“Why not wait till dark and go?” someone asked. But then it was feared he could not be found.

The bushes were set over the breastworks one at a time so as not to attract attention and as there were many more growing like them they were probably not noticed. When the evening twilight came on Pete and two others crawled over the breastworks and got behind the trees. Each had a couple of canteens of water for they knew that there would be many to whom a mouthful would be so very acceptable.

The three boys crawled and wriggled themselves toward the rebel lines shielded by the trees. Their movements necessarily had to be very slow so as not to attract the attention of the enemy. The ruse was well planned and executed, but fraught with much danger. They found their comrade and had to lie behind their shelter until darkness concealed their movements, and then the wounded comrade was brought into the lines and his life saved.

A HERO OF PEACE.

Boyle performed a more heroic act at a New York fire in the Bowery a few years ago.
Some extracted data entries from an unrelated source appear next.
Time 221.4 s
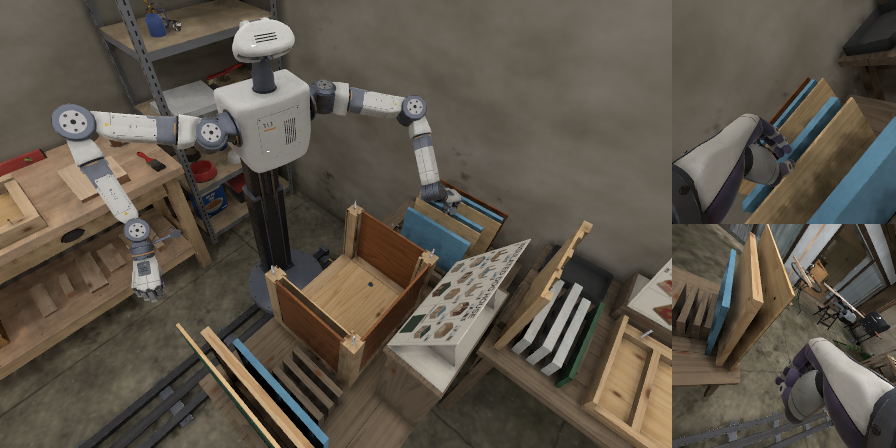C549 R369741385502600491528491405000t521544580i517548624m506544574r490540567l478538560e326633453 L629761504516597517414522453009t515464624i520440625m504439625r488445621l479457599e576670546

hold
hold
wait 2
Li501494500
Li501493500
One afternoon a fire broke out in a block, the two upper stories of which were used as a “sweat shop.” Boyle was playing the drums in the orchestra of an adjoining theatre. He, with others, ran up on to the roof and saw scores of girls who had been working in the burning building, running frantically around the roof. The flames had cut them off from the lower part of the building and they had gone to the roof, but as the block was higher than all of the adjoining ones except the theatre and that was separated by the space of several feet, it seemed that they were lost and many flung themselves in despair to the street.
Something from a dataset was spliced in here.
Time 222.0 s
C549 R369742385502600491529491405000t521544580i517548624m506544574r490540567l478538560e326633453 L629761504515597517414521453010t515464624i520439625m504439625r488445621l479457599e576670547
Boyle took in the situation instantly and calling to his aid two men they wrested an iron fire escape from its fastenings on the theatre and with it bridged the space between the buildings.
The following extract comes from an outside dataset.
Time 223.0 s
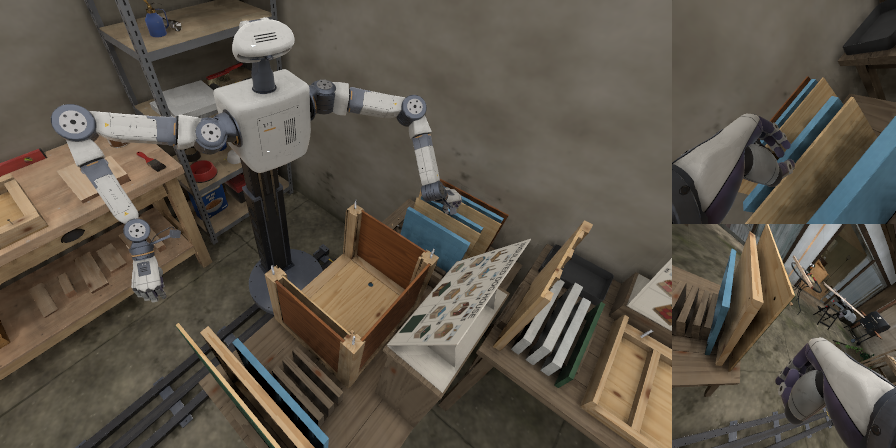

Pete then laid a board on top of it and finding that many of the girls dare not cross, he took a rope with him, and went over on the burning building, threw one end back to his helpers and then compelled the girls to walk over the bridge, using the rope as a hand rail. His bravery and nerve saved the lives of very many who but for him would have been lost.

He was the last one to leave the roof of the building and was so badly burned that he had to go to the hospital, and when I met him that day in the park he was just getting around again.

Peter Boyle probably never attended a Sunday school in his life, but I am glad that my faith is of the kind that helps me to believe that when the Book of Life is opened there will be found a balance to his credit.